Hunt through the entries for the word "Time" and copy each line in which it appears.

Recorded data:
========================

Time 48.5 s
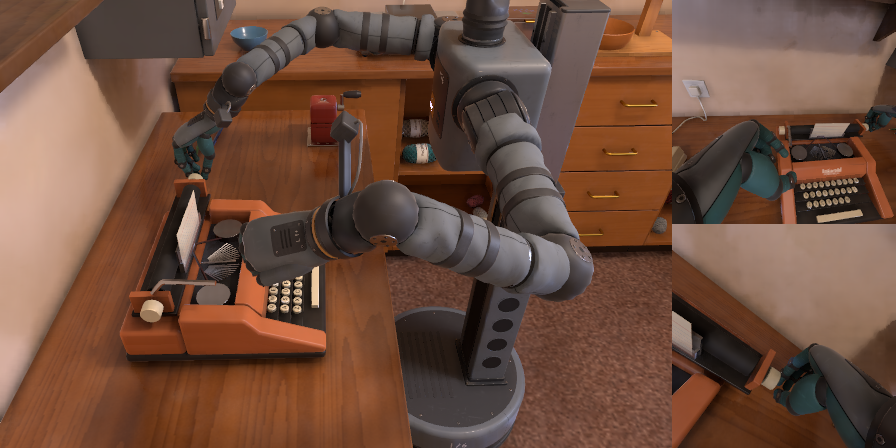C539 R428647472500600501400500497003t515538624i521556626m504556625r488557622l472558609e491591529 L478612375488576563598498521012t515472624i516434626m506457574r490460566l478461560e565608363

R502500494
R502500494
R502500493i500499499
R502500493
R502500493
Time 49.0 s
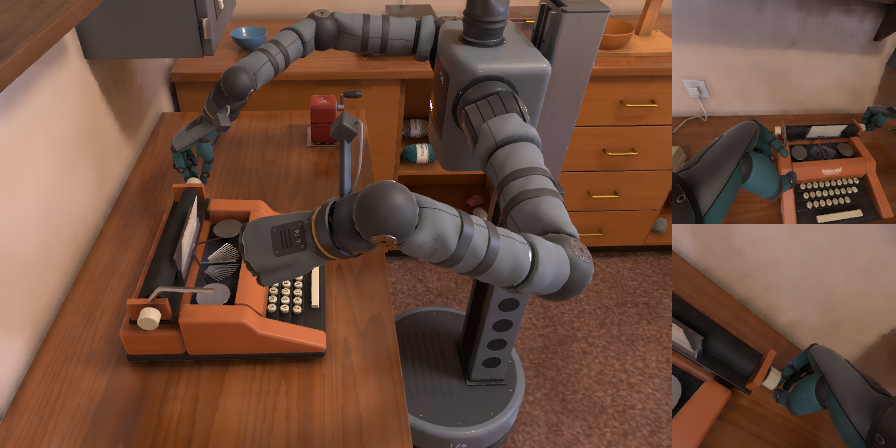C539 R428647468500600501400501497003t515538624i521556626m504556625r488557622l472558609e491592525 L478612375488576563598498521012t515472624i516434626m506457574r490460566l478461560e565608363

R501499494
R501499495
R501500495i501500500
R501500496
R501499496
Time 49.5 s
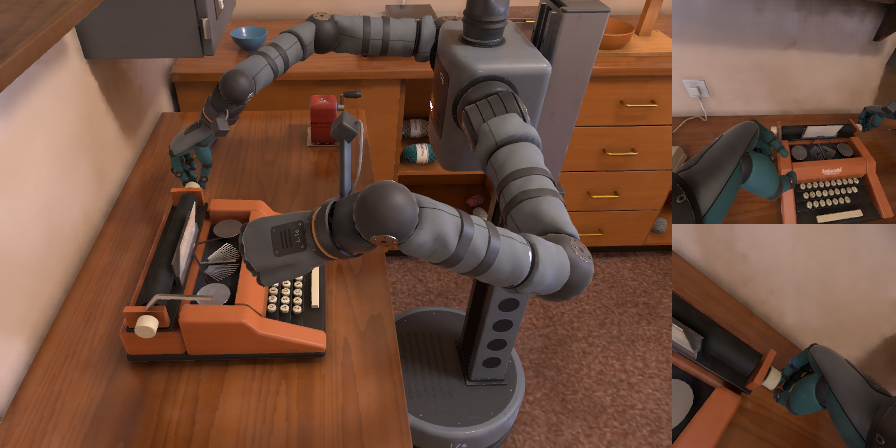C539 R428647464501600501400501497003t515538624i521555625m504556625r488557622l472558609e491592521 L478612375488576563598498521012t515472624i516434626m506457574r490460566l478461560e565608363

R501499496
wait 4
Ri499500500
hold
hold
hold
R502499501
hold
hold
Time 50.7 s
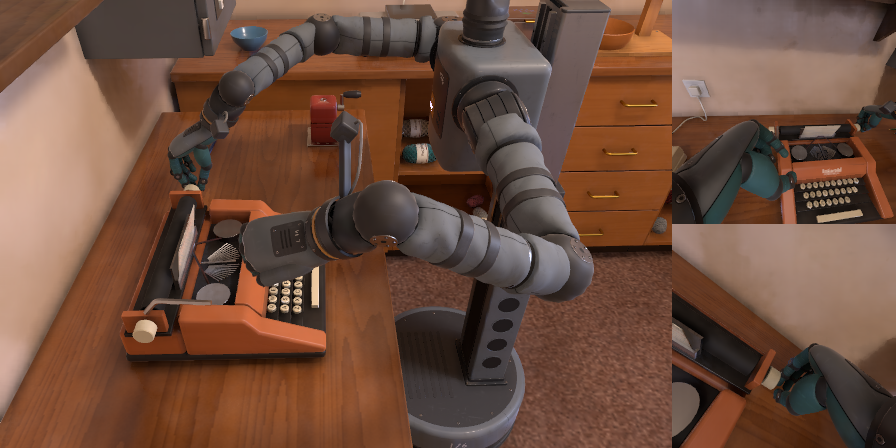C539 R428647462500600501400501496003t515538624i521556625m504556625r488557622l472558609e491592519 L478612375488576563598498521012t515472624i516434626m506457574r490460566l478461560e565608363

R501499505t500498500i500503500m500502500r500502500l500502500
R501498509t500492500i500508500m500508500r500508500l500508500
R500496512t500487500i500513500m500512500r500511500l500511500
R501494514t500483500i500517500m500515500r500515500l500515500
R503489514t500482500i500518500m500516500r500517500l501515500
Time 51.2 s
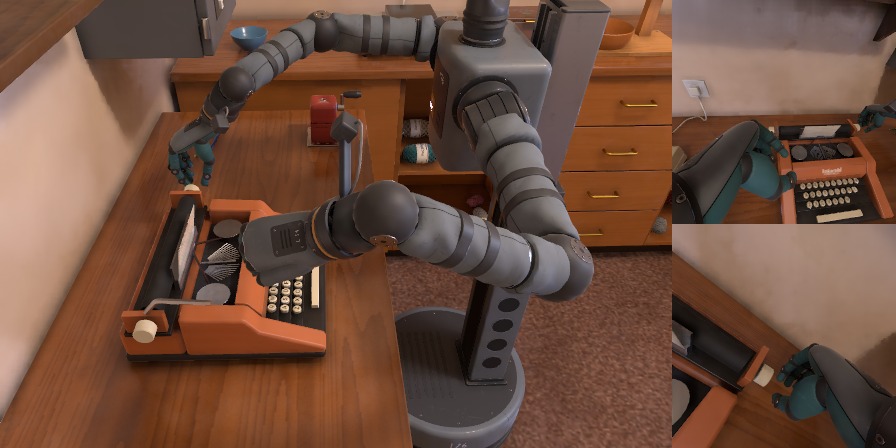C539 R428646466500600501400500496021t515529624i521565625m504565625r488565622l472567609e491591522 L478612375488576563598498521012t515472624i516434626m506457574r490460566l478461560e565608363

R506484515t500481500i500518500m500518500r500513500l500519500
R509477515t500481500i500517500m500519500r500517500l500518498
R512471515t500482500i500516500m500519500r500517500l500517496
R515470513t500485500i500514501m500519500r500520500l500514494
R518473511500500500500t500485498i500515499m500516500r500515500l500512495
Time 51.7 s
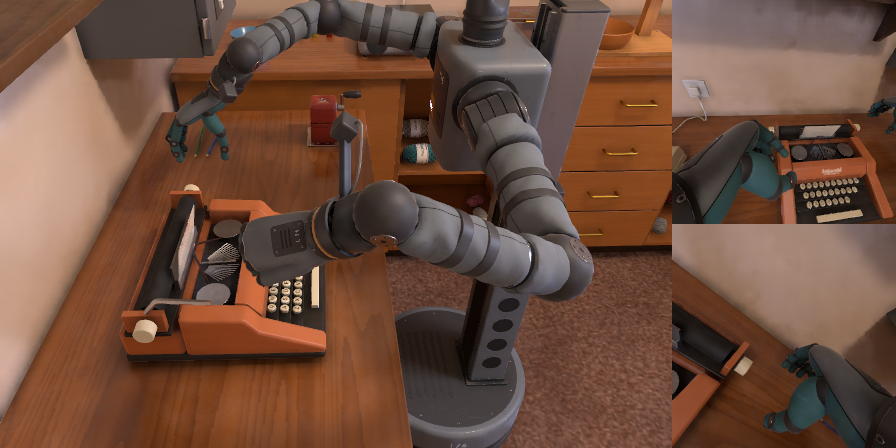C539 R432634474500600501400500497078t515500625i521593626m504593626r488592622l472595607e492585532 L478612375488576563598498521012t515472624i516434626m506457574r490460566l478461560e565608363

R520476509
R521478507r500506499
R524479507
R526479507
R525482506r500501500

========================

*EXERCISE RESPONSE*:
Time 48.5 s
Time 49.0 s
Time 49.5 s
Time 50.7 s
Time 51.2 s
Time 51.7 s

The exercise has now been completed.